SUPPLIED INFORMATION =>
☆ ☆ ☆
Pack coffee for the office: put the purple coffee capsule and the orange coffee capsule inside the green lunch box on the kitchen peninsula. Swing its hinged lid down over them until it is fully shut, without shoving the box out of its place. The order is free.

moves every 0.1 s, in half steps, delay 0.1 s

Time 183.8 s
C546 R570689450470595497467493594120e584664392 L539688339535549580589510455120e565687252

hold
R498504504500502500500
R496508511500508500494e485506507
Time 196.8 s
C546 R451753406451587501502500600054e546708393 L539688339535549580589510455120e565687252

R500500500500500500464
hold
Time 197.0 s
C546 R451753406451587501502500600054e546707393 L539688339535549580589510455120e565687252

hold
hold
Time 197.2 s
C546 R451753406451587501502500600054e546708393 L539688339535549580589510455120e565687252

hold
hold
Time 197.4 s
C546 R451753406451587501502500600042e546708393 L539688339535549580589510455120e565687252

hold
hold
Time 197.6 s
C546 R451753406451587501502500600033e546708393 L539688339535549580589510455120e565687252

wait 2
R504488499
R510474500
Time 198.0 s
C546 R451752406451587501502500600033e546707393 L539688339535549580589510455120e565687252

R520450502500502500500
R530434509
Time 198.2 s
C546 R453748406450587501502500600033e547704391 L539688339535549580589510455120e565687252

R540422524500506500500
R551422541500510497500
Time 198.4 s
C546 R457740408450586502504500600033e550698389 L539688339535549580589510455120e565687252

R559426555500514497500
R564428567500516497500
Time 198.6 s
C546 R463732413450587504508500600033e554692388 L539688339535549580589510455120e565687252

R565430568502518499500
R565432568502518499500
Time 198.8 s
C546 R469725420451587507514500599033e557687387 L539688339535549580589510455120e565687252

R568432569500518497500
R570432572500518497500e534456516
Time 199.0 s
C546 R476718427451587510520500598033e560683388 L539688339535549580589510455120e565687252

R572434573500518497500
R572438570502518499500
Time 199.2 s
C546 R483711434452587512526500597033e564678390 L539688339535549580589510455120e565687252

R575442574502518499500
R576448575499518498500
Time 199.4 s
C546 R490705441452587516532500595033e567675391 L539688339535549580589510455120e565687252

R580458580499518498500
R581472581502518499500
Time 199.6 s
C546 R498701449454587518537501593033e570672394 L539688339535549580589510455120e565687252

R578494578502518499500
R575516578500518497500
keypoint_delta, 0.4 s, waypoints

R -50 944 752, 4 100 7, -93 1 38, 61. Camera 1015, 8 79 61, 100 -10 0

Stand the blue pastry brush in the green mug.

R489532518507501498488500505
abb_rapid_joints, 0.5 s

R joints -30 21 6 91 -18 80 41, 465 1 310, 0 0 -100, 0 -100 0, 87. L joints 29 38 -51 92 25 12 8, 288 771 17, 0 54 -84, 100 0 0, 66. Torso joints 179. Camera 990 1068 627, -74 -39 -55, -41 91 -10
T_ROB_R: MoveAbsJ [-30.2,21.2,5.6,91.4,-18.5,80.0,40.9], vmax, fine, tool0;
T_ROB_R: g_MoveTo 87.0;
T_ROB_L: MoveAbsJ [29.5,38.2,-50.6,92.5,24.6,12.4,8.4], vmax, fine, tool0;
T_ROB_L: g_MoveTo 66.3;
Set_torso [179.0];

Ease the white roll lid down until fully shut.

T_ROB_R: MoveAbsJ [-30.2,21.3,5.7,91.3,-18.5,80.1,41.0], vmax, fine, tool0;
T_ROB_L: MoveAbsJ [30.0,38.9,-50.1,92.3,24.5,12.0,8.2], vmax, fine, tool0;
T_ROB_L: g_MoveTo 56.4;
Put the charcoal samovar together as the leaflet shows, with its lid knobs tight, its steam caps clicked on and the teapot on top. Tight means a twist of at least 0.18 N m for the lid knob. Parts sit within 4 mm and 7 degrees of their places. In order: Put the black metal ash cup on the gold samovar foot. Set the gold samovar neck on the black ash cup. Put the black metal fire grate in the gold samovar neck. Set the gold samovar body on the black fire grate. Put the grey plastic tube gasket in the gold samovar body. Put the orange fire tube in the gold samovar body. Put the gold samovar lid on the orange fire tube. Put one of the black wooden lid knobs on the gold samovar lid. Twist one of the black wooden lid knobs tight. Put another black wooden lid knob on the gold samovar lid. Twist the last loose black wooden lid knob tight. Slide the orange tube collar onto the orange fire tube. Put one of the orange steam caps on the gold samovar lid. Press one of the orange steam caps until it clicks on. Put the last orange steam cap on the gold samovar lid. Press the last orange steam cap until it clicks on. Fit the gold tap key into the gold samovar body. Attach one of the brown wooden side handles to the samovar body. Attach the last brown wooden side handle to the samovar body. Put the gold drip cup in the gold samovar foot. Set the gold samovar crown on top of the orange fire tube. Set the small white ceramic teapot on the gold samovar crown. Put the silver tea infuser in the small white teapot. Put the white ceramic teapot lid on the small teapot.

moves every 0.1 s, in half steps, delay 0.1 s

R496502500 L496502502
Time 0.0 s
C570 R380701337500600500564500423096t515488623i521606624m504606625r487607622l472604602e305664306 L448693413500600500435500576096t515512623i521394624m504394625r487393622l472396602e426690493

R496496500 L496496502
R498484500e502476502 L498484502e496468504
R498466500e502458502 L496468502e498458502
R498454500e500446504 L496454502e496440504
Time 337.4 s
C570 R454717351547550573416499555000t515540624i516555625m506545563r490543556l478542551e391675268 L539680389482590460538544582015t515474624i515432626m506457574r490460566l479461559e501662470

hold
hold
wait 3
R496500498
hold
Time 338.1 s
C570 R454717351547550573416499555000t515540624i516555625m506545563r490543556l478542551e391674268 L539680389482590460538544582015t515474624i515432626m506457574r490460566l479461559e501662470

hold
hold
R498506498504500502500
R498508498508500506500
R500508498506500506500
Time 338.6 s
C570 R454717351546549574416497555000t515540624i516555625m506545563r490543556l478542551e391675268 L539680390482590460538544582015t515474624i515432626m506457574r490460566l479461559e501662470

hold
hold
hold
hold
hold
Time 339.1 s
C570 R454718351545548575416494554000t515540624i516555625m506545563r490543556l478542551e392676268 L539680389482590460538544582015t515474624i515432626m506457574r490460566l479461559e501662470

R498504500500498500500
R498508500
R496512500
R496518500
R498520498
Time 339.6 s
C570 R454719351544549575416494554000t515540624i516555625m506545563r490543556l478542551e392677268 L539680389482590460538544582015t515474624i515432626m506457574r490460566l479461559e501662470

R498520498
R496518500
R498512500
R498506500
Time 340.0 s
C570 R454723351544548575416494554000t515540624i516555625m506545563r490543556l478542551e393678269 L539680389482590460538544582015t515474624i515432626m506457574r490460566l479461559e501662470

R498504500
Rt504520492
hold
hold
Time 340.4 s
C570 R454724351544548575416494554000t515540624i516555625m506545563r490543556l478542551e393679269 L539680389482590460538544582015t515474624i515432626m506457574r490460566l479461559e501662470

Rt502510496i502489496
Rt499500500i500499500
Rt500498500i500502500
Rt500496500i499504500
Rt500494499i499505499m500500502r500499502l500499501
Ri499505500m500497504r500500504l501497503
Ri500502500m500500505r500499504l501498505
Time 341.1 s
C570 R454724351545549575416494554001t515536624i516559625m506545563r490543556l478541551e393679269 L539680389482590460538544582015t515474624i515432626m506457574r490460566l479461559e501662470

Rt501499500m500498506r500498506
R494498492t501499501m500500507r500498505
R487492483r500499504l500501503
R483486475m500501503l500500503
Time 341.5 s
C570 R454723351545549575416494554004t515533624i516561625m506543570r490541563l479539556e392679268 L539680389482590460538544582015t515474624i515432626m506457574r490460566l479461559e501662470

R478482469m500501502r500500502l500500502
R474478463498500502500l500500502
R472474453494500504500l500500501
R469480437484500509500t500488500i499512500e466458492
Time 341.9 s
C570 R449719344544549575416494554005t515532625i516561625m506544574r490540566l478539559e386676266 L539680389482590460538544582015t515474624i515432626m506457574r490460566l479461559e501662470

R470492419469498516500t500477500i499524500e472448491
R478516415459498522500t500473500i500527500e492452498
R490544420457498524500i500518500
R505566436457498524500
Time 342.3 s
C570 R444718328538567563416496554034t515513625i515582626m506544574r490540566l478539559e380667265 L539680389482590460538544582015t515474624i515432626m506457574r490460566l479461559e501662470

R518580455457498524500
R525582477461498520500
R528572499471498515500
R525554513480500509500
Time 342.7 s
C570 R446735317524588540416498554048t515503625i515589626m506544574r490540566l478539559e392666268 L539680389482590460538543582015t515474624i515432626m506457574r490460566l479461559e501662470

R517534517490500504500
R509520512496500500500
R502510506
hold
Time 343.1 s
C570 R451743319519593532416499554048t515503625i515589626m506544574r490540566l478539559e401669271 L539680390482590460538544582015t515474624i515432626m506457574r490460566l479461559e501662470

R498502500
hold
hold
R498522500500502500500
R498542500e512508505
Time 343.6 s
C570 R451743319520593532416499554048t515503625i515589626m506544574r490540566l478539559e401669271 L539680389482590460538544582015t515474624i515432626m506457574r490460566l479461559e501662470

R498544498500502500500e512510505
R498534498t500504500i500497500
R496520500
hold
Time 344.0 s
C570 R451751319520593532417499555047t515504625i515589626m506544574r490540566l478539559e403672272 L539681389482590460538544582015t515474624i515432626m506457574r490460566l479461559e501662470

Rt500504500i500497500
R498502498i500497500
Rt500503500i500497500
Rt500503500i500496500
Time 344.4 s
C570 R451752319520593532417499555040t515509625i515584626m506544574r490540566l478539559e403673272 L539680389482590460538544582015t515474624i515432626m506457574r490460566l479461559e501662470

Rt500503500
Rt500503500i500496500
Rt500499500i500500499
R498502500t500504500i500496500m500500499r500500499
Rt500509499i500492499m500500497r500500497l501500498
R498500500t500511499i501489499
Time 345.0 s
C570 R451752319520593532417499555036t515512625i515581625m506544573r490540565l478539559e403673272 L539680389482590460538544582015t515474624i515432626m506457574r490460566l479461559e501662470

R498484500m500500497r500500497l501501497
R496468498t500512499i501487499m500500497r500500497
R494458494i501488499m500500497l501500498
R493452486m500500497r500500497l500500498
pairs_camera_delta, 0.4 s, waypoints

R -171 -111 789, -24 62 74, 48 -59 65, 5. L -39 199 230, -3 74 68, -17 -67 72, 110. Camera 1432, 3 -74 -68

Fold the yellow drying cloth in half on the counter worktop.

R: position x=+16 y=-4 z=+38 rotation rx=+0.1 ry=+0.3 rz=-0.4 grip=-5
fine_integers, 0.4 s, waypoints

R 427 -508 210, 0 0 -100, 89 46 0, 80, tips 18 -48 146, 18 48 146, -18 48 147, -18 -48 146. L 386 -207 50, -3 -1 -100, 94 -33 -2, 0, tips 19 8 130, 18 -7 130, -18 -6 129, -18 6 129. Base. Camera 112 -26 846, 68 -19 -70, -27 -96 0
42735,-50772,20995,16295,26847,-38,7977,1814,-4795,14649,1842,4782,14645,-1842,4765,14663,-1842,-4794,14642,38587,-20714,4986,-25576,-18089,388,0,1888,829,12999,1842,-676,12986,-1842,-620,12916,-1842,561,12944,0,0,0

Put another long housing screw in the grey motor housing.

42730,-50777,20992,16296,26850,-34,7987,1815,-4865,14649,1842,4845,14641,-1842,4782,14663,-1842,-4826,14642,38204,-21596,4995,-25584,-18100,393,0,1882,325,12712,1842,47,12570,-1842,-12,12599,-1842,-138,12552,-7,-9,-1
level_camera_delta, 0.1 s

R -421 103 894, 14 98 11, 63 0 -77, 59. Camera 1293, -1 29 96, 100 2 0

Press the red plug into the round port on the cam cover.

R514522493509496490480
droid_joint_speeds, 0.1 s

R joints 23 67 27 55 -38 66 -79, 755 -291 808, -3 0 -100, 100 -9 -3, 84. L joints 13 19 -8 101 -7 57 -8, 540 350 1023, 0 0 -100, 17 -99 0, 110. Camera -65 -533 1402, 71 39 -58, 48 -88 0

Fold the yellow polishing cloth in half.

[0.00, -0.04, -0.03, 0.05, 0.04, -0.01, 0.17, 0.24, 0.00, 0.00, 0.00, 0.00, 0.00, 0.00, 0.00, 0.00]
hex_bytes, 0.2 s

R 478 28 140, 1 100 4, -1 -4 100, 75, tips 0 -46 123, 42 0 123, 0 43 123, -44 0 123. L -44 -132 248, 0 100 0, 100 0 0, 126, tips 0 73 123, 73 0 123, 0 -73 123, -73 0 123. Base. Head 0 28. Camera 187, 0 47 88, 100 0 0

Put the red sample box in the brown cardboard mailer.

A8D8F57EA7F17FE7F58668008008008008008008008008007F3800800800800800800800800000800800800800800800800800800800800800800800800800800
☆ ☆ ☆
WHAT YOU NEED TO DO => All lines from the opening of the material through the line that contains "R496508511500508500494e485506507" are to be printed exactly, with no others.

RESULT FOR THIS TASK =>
Pack coffee for the office: put the purple coffee capsule and the orange coffee capsule inside the green lunch box on the kitchen peninsula. Swing its hinged lid down over them until it is fully shut, without shoving the box out of its place. The order is free.

moves every 0.1 s, in half steps, delay 0.1 s

Time 183.8 s
C546 R570689450470595497467493594120e584664392 L539688339535549580589510455120e565687252

hold
R498504504500502500500
R496508511500508500494e485506507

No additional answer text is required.